Research & Papers

An Evolutionary Algorithm with Probabilistic Annealing for Large-scale Sparse Multi-objective Optimization

Novel 'probabilistic annealing' technique balances exploration vs. exploitation in high-dimensional search spaces.

Deep Dive

A research team from multiple institutions, led by Shuai Shao, has published a preprint paper introducing a novel evolutionary algorithm designed to tackle Large-scale Sparse Multi-objective Optimization Problems (LSMOPs). These problems, common in fields like adversarial AI attacks and critical node detection, involve finding optimal solutions where only a few decision variables are non-zero within an extremely high-dimensional search space. The core challenge is the intense conflict between exploring the vast search area and exploiting promising regions, which overwhelms existing Multi-Objective Evolutionary Algorithms (MOEAs).

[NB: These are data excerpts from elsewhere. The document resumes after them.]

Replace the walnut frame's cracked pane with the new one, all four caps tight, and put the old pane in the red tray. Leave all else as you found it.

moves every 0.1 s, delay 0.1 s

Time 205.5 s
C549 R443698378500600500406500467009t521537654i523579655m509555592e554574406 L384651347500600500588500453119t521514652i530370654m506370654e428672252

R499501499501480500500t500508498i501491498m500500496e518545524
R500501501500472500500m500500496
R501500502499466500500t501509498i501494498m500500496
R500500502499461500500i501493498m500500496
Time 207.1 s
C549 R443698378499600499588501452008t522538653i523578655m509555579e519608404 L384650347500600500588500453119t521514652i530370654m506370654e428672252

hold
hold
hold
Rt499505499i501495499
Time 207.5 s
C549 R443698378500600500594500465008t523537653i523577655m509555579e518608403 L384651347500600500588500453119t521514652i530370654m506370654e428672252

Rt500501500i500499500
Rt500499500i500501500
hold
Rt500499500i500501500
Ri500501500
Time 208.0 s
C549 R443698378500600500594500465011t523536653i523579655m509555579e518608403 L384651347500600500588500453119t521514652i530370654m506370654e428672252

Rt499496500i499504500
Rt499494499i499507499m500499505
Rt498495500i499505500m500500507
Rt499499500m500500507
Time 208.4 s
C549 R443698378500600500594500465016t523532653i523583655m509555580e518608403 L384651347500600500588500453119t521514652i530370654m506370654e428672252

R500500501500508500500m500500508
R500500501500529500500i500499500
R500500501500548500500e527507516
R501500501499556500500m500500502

The proposed solution, an Evolutionary Algorithm with Probabilistic Annealing, innovates by using two distinct probability vectors to guide the search. A convergence-oriented vector with low entropy ensures stable exploitation of good solutions, while an 'annealed' probability vector starts with high entropy for broad exploration and gradually reduces it to focus on local refinement. This dynamic integration creates an adaptive balance, allowing the algorithm to efficiently identify the critical non-zero variables. Experimental results on benchmark problems demonstrate that this method outperforms current state-of-the-art evolutionary algorithms in both convergence speed and the diversity of solutions found.

Key Points
  • Solves Large-scale Sparse Multi-objective Optimization Problems (LSMOPs) where optimal solutions have very few non-zero variables.
  • Uses two probability vectors with distinct entropy: one for stable exploitation and an annealed one for adaptive exploration-to-refinement transition.
  • Outperforms existing state-of-the-art evolutionary algorithms in convergence and diversity on benchmarks and real-world applications like adversarial attacks.

Why It Matters

Enables more efficient AI model optimization, adversarial robustness testing, and complex system design where traditional methods fail.